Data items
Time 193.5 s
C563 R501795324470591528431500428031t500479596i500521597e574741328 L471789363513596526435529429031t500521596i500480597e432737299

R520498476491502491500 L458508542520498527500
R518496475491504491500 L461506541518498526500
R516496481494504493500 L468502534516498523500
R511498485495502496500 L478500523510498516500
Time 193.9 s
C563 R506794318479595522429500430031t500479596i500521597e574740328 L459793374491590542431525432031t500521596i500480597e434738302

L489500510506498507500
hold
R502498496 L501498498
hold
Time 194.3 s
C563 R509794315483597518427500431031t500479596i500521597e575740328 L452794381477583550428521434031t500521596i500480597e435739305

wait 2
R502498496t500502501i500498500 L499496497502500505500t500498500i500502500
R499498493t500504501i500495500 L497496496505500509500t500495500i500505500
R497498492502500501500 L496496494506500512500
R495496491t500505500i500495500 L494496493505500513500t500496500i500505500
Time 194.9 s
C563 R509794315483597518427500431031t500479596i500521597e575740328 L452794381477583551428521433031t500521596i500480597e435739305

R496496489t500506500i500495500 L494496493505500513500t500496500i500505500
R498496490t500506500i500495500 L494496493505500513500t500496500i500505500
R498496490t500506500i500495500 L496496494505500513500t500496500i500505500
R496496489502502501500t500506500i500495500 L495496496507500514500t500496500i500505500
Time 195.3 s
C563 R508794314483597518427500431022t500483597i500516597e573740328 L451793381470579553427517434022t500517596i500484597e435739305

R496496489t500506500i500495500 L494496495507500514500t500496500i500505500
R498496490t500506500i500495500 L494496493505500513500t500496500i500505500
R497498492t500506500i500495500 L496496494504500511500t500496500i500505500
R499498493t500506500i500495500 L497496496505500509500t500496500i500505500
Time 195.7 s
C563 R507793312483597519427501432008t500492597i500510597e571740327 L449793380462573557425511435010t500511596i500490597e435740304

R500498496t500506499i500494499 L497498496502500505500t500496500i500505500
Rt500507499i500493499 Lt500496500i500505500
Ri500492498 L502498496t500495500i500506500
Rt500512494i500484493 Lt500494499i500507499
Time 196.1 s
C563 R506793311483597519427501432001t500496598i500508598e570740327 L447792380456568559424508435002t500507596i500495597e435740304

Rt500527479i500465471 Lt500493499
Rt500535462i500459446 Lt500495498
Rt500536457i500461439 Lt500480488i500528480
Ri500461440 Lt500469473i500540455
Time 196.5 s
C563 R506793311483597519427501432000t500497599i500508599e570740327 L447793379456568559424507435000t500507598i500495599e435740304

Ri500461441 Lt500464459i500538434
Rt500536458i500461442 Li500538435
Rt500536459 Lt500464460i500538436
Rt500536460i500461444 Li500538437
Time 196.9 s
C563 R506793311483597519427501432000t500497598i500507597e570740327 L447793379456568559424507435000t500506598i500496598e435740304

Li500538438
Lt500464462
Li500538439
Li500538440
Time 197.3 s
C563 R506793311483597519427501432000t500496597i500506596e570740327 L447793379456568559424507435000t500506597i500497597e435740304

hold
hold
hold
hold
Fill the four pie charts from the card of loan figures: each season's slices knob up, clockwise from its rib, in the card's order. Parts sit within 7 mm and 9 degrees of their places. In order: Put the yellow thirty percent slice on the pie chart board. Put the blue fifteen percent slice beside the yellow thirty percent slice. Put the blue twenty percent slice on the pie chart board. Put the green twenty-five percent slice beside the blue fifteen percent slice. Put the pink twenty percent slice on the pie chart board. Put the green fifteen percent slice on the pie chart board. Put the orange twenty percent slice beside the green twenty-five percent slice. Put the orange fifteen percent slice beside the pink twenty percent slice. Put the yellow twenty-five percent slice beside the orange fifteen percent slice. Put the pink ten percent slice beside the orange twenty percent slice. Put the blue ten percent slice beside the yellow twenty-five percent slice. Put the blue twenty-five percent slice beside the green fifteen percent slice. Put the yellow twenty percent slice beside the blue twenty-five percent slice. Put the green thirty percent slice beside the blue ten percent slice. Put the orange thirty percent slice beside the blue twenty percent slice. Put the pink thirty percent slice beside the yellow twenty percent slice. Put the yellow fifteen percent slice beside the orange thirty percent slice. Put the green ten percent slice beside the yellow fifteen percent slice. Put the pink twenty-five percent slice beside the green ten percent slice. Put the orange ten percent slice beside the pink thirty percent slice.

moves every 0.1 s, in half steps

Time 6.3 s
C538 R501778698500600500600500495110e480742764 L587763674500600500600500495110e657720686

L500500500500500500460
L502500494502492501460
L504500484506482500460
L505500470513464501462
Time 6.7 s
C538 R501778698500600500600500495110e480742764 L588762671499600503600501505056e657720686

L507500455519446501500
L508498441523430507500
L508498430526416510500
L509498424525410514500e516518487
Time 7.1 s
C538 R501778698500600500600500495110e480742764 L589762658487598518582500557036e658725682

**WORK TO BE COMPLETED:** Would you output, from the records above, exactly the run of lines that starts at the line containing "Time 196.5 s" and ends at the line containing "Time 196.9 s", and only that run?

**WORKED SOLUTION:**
Time 196.5 s
C563 R506793311483597519427501432000t500497599i500508599e570740327 L447793379456568559424507435000t500507598i500495599e435740304

Ri500461441 Lt500464459i500538434
Rt500536458i500461442 Li500538435
Rt500536459 Lt500464460i500538436
Rt500536460i500461444 Li500538437
Time 196.9 s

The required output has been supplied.